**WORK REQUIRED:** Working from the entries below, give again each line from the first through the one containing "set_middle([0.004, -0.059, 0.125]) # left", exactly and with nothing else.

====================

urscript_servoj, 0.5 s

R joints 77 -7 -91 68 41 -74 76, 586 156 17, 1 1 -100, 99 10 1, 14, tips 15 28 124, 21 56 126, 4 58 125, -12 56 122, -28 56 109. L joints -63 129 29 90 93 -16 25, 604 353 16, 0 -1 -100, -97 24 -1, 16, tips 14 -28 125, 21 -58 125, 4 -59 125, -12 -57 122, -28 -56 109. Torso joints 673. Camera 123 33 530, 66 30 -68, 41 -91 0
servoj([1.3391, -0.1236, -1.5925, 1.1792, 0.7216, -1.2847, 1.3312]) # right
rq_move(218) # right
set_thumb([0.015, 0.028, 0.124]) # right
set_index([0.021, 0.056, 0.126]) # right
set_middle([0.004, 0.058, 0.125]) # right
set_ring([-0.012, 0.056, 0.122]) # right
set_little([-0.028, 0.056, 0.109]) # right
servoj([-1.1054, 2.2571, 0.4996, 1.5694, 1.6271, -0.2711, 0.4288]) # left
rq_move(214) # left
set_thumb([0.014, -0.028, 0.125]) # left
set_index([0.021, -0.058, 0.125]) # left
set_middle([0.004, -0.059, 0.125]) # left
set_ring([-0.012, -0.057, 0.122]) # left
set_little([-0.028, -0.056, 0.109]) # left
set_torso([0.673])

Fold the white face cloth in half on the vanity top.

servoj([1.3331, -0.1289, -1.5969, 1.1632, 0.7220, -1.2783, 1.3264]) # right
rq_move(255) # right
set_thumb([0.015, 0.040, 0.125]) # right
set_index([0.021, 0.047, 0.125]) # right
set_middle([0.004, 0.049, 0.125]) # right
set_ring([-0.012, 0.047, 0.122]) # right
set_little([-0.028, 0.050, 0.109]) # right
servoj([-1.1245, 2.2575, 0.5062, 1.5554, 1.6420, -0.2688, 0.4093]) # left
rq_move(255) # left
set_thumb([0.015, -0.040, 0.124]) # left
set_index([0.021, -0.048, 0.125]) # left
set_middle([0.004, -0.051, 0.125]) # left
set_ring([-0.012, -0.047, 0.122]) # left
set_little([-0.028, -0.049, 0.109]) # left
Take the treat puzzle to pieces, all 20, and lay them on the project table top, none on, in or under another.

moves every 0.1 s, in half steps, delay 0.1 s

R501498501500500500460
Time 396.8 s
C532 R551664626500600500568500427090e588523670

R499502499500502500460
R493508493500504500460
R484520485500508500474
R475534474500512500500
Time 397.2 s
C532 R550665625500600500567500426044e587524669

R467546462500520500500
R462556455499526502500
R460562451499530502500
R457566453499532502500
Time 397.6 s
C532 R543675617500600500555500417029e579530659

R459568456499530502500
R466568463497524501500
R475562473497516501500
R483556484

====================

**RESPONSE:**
urscript_servoj, 0.5 s

R joints 77 -7 -91 68 41 -74 76, 586 156 17, 1 1 -100, 99 10 1, 14, tips 15 28 124, 21 56 126, 4 58 125, -12 56 122, -28 56 109. L joints -63 129 29 90 93 -16 25, 604 353 16, 0 -1 -100, -97 24 -1, 16, tips 14 -28 125, 21 -58 125, 4 -59 125, -12 -57 122, -28 -56 109. Torso joints 673. Camera 123 33 530, 66 30 -68, 41 -91 0
servoj([1.3391, -0.1236, -1.5925, 1.1792, 0.7216, -1.2847, 1.3312]) # right
rq_move(218) # right
set_thumb([0.015, 0.028, 0.124]) # right
set_index([0.021, 0.056, 0.126]) # right
set_middle([0.004, 0.058, 0.125]) # right
set_ring([-0.012, 0.056, 0.122]) # right
set_little([-0.028, 0.056, 0.109]) # right
servoj([-1.1054, 2.2571, 0.4996, 1.5694, 1.6271, -0.2711, 0.4288]) # left
rq_move(214) # left
set_thumb([0.014, -0.028, 0.125]) # left
set_index([0.021, -0.058, 0.125]) # left
set_middle([0.004, -0.059, 0.125]) # left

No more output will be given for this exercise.